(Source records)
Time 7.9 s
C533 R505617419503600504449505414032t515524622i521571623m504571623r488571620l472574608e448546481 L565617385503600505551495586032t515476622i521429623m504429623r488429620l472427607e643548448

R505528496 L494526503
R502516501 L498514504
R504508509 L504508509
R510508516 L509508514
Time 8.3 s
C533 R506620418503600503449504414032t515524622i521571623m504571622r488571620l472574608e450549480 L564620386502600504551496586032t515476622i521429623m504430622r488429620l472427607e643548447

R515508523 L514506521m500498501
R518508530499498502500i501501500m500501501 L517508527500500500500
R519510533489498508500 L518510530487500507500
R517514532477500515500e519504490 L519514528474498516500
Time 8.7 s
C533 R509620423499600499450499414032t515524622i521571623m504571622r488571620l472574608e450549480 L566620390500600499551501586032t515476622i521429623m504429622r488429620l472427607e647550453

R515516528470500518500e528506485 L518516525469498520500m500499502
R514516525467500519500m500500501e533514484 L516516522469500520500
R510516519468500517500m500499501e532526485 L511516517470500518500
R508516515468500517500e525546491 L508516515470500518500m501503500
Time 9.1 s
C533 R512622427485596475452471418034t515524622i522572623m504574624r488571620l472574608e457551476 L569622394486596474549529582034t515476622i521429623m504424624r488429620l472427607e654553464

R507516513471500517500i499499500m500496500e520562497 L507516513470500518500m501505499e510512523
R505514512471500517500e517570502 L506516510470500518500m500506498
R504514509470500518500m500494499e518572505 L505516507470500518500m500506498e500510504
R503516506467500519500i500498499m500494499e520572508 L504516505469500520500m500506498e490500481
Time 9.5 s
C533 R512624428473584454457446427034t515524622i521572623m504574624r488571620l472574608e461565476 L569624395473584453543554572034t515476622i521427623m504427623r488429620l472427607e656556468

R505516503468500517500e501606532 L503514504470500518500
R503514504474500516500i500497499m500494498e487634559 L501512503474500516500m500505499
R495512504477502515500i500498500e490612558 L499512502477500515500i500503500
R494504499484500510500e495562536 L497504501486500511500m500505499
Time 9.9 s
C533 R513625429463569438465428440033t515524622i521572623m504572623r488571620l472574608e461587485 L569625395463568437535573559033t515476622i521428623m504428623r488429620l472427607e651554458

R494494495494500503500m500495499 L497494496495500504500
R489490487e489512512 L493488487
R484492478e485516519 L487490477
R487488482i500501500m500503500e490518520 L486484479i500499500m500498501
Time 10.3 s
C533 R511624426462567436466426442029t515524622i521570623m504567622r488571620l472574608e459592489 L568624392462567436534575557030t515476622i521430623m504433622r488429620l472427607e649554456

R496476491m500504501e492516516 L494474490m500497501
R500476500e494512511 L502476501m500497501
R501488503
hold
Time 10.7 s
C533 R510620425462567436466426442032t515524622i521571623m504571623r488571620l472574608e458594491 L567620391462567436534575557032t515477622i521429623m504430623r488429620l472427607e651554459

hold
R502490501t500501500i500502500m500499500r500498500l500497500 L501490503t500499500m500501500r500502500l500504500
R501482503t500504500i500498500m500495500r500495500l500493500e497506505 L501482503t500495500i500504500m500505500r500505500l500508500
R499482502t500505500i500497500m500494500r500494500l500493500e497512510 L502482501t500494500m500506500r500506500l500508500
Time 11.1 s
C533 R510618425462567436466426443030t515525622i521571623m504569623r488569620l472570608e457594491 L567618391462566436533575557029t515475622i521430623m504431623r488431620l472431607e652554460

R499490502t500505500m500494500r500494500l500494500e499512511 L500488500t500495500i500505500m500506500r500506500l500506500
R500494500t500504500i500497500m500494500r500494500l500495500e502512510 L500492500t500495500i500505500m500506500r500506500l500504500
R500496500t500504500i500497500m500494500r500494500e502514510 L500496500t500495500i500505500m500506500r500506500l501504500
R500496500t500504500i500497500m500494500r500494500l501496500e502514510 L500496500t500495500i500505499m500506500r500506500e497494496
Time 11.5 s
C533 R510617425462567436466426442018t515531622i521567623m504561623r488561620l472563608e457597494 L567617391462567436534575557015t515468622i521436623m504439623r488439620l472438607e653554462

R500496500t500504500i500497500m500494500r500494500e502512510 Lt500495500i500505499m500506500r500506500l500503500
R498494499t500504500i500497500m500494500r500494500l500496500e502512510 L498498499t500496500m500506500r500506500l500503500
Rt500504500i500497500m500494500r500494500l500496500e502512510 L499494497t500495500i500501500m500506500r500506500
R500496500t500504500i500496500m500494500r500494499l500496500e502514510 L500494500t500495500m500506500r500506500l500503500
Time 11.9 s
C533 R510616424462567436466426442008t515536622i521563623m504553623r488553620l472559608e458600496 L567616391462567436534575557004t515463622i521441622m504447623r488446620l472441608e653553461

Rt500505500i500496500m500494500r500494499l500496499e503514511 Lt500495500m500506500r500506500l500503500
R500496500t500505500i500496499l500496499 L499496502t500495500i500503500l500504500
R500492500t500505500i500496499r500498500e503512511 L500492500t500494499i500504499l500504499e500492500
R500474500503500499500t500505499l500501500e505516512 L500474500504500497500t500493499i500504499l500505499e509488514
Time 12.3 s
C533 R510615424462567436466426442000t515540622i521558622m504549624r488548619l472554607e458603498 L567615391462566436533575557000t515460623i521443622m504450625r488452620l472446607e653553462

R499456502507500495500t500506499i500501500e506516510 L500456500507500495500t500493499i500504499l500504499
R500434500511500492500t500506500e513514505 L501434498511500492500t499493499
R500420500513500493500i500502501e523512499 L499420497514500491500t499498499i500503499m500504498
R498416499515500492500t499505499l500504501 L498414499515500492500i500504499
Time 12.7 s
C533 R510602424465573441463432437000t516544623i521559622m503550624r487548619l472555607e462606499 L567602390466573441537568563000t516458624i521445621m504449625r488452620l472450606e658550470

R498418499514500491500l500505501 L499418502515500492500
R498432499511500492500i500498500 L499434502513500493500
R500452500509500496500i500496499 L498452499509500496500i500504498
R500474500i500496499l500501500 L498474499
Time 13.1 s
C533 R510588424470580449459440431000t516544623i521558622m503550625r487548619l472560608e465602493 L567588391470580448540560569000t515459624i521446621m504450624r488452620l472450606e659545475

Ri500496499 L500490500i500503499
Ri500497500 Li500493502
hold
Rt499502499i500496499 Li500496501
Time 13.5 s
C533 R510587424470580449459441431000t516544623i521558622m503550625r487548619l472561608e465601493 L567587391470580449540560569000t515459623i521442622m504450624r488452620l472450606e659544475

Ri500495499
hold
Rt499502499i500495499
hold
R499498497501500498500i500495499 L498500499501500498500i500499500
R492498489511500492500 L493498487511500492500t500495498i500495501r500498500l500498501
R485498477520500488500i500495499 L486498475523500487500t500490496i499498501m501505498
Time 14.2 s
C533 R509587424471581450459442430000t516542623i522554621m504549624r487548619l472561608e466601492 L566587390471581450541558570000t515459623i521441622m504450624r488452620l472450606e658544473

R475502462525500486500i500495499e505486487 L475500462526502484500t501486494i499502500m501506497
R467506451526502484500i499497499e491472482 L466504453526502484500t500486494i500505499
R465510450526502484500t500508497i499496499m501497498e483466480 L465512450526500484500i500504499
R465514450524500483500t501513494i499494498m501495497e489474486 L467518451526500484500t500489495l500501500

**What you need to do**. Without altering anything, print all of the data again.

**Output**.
Time 7.9 s
C533 R505617419503600504449505414032t515524622i521571623m504571623r488571620l472574608e448546481 L565617385503600505551495586032t515476622i521429623m504429623r488429620l472427607e643548448

R505528496 L494526503
R502516501 L498514504
R504508509 L504508509
R510508516 L509508514
Time 8.3 s
C533 R506620418503600503449504414032t515524622i521571623m504571622r488571620l472574608e450549480 L564620386502600504551496586032t515476622i521429623m504430622r488429620l472427607e643548447

R515508523 L514506521m500498501
R518508530499498502500i501501500m500501501 L517508527500500500500
R519510533489498508500 L518510530487500507500
R517514532477500515500e519504490 L519514528474498516500
Time 8.7 s
C533 R509620423499600499450499414032t515524622i521571623m504571622r488571620l472574608e450549480 L566620390500600499551501586032t515476622i521429623m504429622r488429620l472427607e647550453

R515516528470500518500e528506485 L518516525469498520500m500499502
R514516525467500519500m500500501e533514484 L516516522469500520500
R510516519468500517500m500499501e532526485 L511516517470500518500
R508516515468500517500e525546491 L508516515470500518500m501503500
Time 9.1 s
C533 R512622427485596475452471418034t515524622i522572623m504574624r488571620l472574608e457551476 L569622394486596474549529582034t515476622i521429623m504424624r488429620l472427607e654553464

R507516513471500517500i499499500m500496500e520562497 L507516513470500518500m501505499e510512523
R505514512471500517500e517570502 L506516510470500518500m500506498
R504514509470500518500m500494499e518572505 L505516507470500518500m500506498e500510504
R503516506467500519500i500498499m500494499e520572508 L504516505469500520500m500506498e490500481
Time 9.5 s
C533 R512624428473584454457446427034t515524622i521572623m504574624r488571620l472574608e461565476 L569624395473584453543554572034t515476622i521427623m504427623r488429620l472427607e656556468

R505516503468500517500e501606532 L503514504470500518500
R503514504474500516500i500497499m500494498e487634559 L501512503474500516500m500505499
R495512504477502515500i500498500e490612558 L499512502477500515500i500503500
R494504499484500510500e495562536 L497504501486500511500m500505499
Time 9.9 s
C533 R513625429463569438465428440033t515524622i521572623m504572623r488571620l472574608e461587485 L569625395463568437535573559033t515476622i521428623m504428623r488429620l472427607e651554458

R494494495494500503500m500495499 L497494496495500504500
R489490487e489512512 L493488487
R484492478e485516519 L487490477
R487488482i500501500m500503500e490518520 L486484479i500499500m500498501
Time 10.3 s
C533 R511624426462567436466426442029t515524622i521570623m504567622r488571620l472574608e459592489 L568624392462567436534575557030t515476622i521430623m504433622r488429620l472427607e649554456

R496476491m500504501e492516516 L494474490m500497501
R500476500e494512511 L502476501m500497501
R501488503
hold
Time 10.7 s
C533 R510620425462567436466426442032t515524622i521571623m504571623r488571620l472574608e458594491 L567620391462567436534575557032t515477622i521429623m504430623r488429620l472427607e651554459

hold
R502490501t500501500i500502500m500499500r500498500l500497500 L501490503t500499500m500501500r500502500l500504500
R501482503t500504500i500498500m500495500r500495500l500493500e497506505 L501482503t500495500i500504500m500505500r500505500l500508500
R499482502t500505500i500497500m500494500r500494500l500493500e497512510 L502482501t500494500m500506500r500506500l500508500
Time 11.1 s
C533 R510618425462567436466426443030t515525622i521571623m504569623r488569620l472570608e457594491 L567618391462566436533575557029t515475622i521430623m504431623r488431620l472431607e652554460

R499490502t500505500m500494500r500494500l500494500e499512511 L500488500t500495500i500505500m500506500r500506500l500506500
R500494500t500504500i500497500m500494500r500494500l500495500e502512510 L500492500t500495500i500505500m500506500r500506500l500504500
R500496500t500504500i500497500m500494500r500494500e502514510 L500496500t500495500i500505500m500506500r500506500l501504500
R500496500t500504500i500497500m500494500r500494500l501496500e502514510 L500496500t500495500i500505499m500506500r500506500e497494496
Time 11.5 s
C533 R510617425462567436466426442018t515531622i521567623m504561623r488561620l472563608e457597494 L567617391462567436534575557015t515468622i521436623m504439623r488439620l472438607e653554462

R500496500t500504500i500497500m500494500r500494500e502512510 Lt500495500i500505499m500506500r500506500l500503500
R498494499t500504500i500497500m500494500r500494500l500496500e502512510 L498498499t500496500m500506500r500506500l500503500
Rt500504500i500497500m500494500r500494500l500496500e502512510 L499494497t500495500i500501500m500506500r500506500
R500496500t500504500i500496500m500494500r500494499l500496500e502514510 L500494500t500495500m500506500r500506500l500503500
Time 11.9 s
C533 R510616424462567436466426442008t515536622i521563623m504553623r488553620l472559608e458600496 L567616391462567436534575557004t515463622i521441622m504447623r488446620l472441608e653553461

Rt500505500i500496500m500494500r500494499l500496499e503514511 Lt500495500m500506500r500506500l500503500
R500496500t500505500i500496499l500496499 L499496502t500495500i500503500l500504500
R500492500t500505500i500496499r500498500e503512511 L500492500t500494499i500504499l500504499e500492500
R500474500503500499500t500505499l500501500e505516512 L500474500504500497500t500493499i500504499l500505499e509488514
Time 12.3 s
C533 R510615424462567436466426442000t515540622i521558622m504549624r488548619l472554607e458603498 L567615391462566436533575557000t515460623i521443622m504450625r488452620l472446607e653553462

R499456502507500495500t500506499i500501500e506516510 L500456500507500495500t500493499i500504499l500504499
R500434500511500492500t500506500e513514505 L501434498511500492500t499493499
R500420500513500493500i500502501e523512499 L499420497514500491500t499498499i500503499m500504498
R498416499515500492500t499505499l500504501 L498414499515500492500i500504499
Time 12.7 s
C533 R510602424465573441463432437000t516544623i521559622m503550624r487548619l472555607e462606499 L567602390466573441537568563000t516458624i521445621m504449625r488452620l472450606e658550470

R498418499514500491500l500505501 L499418502515500492500
R498432499511500492500i500498500 L499434502513500493500
R500452500509500496500i500496499 L498452499509500496500i500504498
R500474500i500496499l500501500 L498474499
Time 13.1 s
C533 R510588424470580449459440431000t516544623i521558622m503550625r487548619l472560608e465602493 L567588391470580448540560569000t515459624i521446621m504450624r488452620l472450606e659545475

Ri500496499 L500490500i500503499
Ri500497500 Li500493502
hold
Rt499502499i500496499 Li500496501
Time 13.5 s
C533 R510587424470580449459441431000t516544623i521558622m503550625r487548619l472561608e465601493 L567587391470580449540560569000t515459623i521442622m504450624r488452620l472450606e659544475

Ri500495499
hold
Rt499502499i500495499
hold
R499498497501500498500i500495499 L498500499501500498500i500499500
R492498489511500492500 L493498487511500492500t500495498i500495501r500498500l500498501
R485498477520500488500i500495499 L486498475523500487500t500490496i499498501m501505498
Time 14.2 s
C533 R509587424471581450459442430000t516542623i522554621m504549624r487548619l472561608e466601492 L566587390471581450541558570000t515459623i521441622m504450624r488452620l472450606e658544473

R475502462525500486500i500495499e505486487 L475500462526502484500t501486494i499502500m501506497
R467506451526502484500i499497499e491472482 L466504453526502484500t500486494i500505499
R465510450526502484500t500508497i499496499m501497498e483466480 L465512450526500484500i500504499
R465514450524500483500t501513494i499494498m501495497e489474486 L467518451526500484500t500489495l500501500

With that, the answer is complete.